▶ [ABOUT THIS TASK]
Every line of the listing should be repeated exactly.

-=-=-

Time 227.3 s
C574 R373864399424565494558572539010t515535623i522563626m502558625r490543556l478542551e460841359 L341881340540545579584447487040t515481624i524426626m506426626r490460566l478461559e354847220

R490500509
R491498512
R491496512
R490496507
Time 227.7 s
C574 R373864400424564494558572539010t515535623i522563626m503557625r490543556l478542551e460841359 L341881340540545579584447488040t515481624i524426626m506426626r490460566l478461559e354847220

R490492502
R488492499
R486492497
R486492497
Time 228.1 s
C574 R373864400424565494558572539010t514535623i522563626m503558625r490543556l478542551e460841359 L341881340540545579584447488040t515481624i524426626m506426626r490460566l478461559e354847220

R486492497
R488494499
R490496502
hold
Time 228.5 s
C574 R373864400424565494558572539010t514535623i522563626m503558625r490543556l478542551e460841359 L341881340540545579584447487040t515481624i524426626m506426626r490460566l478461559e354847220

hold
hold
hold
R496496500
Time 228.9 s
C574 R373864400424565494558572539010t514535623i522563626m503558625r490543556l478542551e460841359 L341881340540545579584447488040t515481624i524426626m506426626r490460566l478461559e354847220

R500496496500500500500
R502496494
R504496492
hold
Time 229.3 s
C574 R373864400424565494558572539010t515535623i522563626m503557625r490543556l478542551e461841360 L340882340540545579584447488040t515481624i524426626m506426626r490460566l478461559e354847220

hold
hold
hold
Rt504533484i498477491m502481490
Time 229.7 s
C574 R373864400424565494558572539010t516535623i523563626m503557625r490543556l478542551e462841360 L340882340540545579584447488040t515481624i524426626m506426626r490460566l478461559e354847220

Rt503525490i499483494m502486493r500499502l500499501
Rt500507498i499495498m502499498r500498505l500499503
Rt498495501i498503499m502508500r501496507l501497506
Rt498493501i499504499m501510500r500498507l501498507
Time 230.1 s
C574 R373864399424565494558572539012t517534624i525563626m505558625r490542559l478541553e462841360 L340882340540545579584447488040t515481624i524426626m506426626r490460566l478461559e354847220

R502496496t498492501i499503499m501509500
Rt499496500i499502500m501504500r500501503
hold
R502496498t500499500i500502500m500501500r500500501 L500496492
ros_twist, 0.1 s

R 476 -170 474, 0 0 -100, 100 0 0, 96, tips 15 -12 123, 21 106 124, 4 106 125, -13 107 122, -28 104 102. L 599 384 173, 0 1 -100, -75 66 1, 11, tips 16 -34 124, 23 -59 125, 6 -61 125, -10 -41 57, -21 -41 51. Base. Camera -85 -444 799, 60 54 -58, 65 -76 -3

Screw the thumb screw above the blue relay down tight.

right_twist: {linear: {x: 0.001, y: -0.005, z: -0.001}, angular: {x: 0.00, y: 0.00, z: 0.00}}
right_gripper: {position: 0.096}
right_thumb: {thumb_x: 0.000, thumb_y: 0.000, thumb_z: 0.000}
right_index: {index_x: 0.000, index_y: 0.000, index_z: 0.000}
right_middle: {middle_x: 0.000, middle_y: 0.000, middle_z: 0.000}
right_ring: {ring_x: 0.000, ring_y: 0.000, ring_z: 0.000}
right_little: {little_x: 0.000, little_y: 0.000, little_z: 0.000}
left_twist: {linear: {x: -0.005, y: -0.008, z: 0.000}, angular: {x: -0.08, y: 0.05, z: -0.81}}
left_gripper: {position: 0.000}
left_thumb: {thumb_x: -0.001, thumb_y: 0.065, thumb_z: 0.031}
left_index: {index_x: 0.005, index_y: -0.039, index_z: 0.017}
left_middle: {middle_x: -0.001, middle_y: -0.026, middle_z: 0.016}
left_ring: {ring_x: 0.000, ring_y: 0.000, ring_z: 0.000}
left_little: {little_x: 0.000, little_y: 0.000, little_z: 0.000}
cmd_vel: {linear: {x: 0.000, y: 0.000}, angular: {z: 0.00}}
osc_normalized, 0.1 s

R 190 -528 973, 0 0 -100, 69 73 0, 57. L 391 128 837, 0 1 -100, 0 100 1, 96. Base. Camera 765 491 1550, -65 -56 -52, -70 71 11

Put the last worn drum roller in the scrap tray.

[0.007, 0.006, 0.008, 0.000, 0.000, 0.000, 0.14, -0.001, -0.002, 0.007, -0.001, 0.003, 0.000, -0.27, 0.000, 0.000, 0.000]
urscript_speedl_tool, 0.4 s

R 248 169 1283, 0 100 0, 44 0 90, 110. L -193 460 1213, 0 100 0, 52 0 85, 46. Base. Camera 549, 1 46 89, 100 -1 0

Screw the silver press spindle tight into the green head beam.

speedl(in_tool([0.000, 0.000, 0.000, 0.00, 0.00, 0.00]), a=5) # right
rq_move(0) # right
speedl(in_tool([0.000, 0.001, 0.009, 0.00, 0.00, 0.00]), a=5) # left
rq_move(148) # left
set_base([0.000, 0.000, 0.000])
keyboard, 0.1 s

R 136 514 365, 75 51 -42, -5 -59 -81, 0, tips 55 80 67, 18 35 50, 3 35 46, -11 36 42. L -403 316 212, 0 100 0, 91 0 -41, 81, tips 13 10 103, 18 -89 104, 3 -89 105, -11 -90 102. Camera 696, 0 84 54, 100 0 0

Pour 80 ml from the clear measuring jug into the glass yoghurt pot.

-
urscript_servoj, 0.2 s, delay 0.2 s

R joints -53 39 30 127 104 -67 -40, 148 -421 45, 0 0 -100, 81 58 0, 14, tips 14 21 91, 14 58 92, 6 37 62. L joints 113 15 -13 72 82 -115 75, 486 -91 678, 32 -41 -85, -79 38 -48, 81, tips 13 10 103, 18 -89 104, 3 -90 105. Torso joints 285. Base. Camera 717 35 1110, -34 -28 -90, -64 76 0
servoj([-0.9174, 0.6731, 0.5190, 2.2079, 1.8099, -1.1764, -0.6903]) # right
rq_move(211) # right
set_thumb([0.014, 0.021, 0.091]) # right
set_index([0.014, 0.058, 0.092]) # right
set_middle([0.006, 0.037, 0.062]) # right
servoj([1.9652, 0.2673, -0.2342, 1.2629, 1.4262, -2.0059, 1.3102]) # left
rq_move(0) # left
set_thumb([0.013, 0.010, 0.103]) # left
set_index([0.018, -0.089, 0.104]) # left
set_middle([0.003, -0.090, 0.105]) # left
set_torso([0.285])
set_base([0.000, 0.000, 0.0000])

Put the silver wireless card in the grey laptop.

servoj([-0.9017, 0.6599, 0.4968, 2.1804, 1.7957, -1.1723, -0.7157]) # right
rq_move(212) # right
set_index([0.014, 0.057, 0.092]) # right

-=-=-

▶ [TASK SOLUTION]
Time 227.3 s
C574 R373864399424565494558572539010t515535623i522563626m502558625r490543556l478542551e460841359 L341881340540545579584447487040t515481624i524426626m506426626r490460566l478461559e354847220

R490500509
R491498512
R491496512
R490496507
Time 227.7 s
C574 R373864400424564494558572539010t515535623i522563626m503557625r490543556l478542551e460841359 L341881340540545579584447488040t515481624i524426626m506426626r490460566l478461559e354847220

R490492502
R488492499
R486492497
R486492497
Time 228.1 s
C574 R373864400424565494558572539010t514535623i522563626m503558625r490543556l478542551e460841359 L341881340540545579584447488040t515481624i524426626m506426626r490460566l478461559e354847220

R486492497
R488494499
R490496502
hold
Time 228.5 s
C574 R373864400424565494558572539010t514535623i522563626m503558625r490543556l478542551e460841359 L341881340540545579584447487040t515481624i524426626m506426626r490460566l478461559e354847220

hold
hold
hold
R496496500
Time 228.9 s
C574 R373864400424565494558572539010t514535623i522563626m503558625r490543556l478542551e460841359 L341881340540545579584447488040t515481624i524426626m506426626r490460566l478461559e354847220

R500496496500500500500
R502496494
R504496492
hold
Time 229.3 s
C574 R373864400424565494558572539010t515535623i522563626m503557625r490543556l478542551e461841360 L340882340540545579584447488040t515481624i524426626m506426626r490460566l478461559e354847220

hold
hold
hold
Rt504533484i498477491m502481490
Time 229.7 s
C574 R373864400424565494558572539010t516535623i523563626m503557625r490543556l478542551e462841360 L340882340540545579584447488040t515481624i524426626m506426626r490460566l478461559e354847220

Rt503525490i499483494m502486493r500499502l500499501
Rt500507498i499495498m502499498r500498505l500499503
Rt498495501i498503499m502508500r501496507l501497506
Rt498493501i499504499m501510500r500498507l501498507
Time 230.1 s
C574 R373864399424565494558572539012t517534624i525563626m505558625r490542559l478541553e462841360 L340882340540545579584447488040t515481624i524426626m506426626r490460566l478461559e354847220

R502496496t498492501i499503499m501509500
Rt499496500i499502500m501504500r500501503
hold
R502496498t500499500i500502500m500501500r500500501 L500496492
ros_twist, 0.1 s

R 476 -170 474, 0 0 -100, 100 0 0, 96, tips 15 -12 123, 21 106 124, 4 106 125, -13 107 122, -28 104 102. L 599 384 173, 0 1 -100, -75 66 1, 11, tips 16 -34 124, 23 -59 125, 6 -61 125, -10 -41 57, -21 -41 51. Base. Camera -85 -444 799, 60 54 -58, 65 -76 -3

Screw the thumb screw above the blue relay down tight.

right_twist: {linear: {x: 0.001, y: -0.005, z: -0.001}, angular: {x: 0.00, y: 0.00, z: 0.00}}
right_gripper: {position: 0.096}
right_thumb: {thumb_x: 0.000, thumb_y: 0.000, thumb_z: 0.000}
right_index: {index_x: 0.000, index_y: 0.000, index_z: 0.000}
right_middle: {middle_x: 0.000, middle_y: 0.000, middle_z: 0.000}
right_ring: {ring_x: 0.000, ring_y: 0.000, ring_z: 0.000}
right_little: {little_x: 0.000, little_y: 0.000, little_z: 0.000}
left_twist: {linear: {x: -0.005, y: -0.008, z: 0.000}, angular: {x: -0.08, y: 0.05, z: -0.81}}
left_gripper: {position: 0.000}
left_thumb: {thumb_x: -0.001, thumb_y: 0.065, thumb_z: 0.031}
left_index: {index_x: 0.005, index_y: -0.039, index_z: 0.017}
left_middle: {middle_x: -0.001, middle_y: -0.026, middle_z: 0.016}
left_ring: {ring_x: 0.000, ring_y: 0.000, ring_z: 0.000}
left_little: {little_x: 0.000, little_y: 0.000, little_z: 0.000}
cmd_vel: {linear: {x: 0.000, y: 0.000}, angular: {z: 0.00}}
osc_normalized, 0.1 s

R 190 -528 973, 0 0 -100, 69 73 0, 57. L 391 128 837, 0 1 -100, 0 100 1, 96. Base. Camera 765 491 1550, -65 -56 -52, -70 71 11

Put the last worn drum roller in the scrap tray.

[0.007, 0.006, 0.008, 0.000, 0.000, 0.000, 0.14, -0.001, -0.002, 0.007, -0.001, 0.003, 0.000, -0.27, 0.000, 0.000, 0.000]
urscript_speedl_tool, 0.4 s

R 248 169 1283, 0 100 0, 44 0 90, 110. L -193 460 1213, 0 100 0, 52 0 85, 46. Base. Camera 549, 1 46 89, 100 -1 0

Screw the silver press spindle tight into the green head beam.

speedl(in_tool([0.000, 0.000, 0.000, 0.00, 0.00, 0.00]), a=5) # right
rq_move(0) # right
speedl(in_tool([0.000, 0.001, 0.009, 0.00, 0.00, 0.00]), a=5) # left
rq_move(148) # left
set_base([0.000, 0.000, 0.000])
keyboard, 0.1 s

R 136 514 365, 75 51 -42, -5 -59 -81, 0, tips 55 80 67, 18 35 50, 3 35 46, -11 36 42. L -403 316 212, 0 100 0, 91 0 -41, 81, tips 13 10 103, 18 -89 104, 3 -89 105, -11 -90 102. Camera 696, 0 84 54, 100 0 0

Pour 80 ml from the clear measuring jug into the glass yoghurt pot.

-
urscript_servoj, 0.2 s, delay 0.2 s

R joints -53 39 30 127 104 -67 -40, 148 -421 45, 0 0 -100, 81 58 0, 14, tips 14 21 91, 14 58 92, 6 37 62. L joints 113 15 -13 72 82 -115 75, 486 -91 678, 32 -41 -85, -79 38 -48, 81, tips 13 10 103, 18 -89 104, 3 -90 105. Torso joints 285. Base. Camera 717 35 1110, -34 -28 -90, -64 76 0
servoj([-0.9174, 0.6731, 0.5190, 2.2079, 1.8099, -1.1764, -0.6903]) # right
rq_move(211) # right
set_thumb([0.014, 0.021, 0.091]) # right
set_index([0.014, 0.058, 0.092]) # right
set_middle([0.006, 0.037, 0.062]) # right
servoj([1.9652, 0.2673, -0.2342, 1.2629, 1.4262, -2.0059, 1.3102]) # left
rq_move(0) # left
set_thumb([0.013, 0.010, 0.103]) # left
set_index([0.018, -0.089, 0.104]) # left
set_middle([0.003, -0.090, 0.105]) # left
set_torso([0.285])
set_base([0.000, 0.000, 0.0000])

Put the silver wireless card in the grey laptop.

servoj([-0.9017, 0.6599, 0.4968, 2.1804, 1.7957, -1.1723, -0.7157]) # right
rq_move(212) # right
set_index([0.014, 0.057, 0.092]) # right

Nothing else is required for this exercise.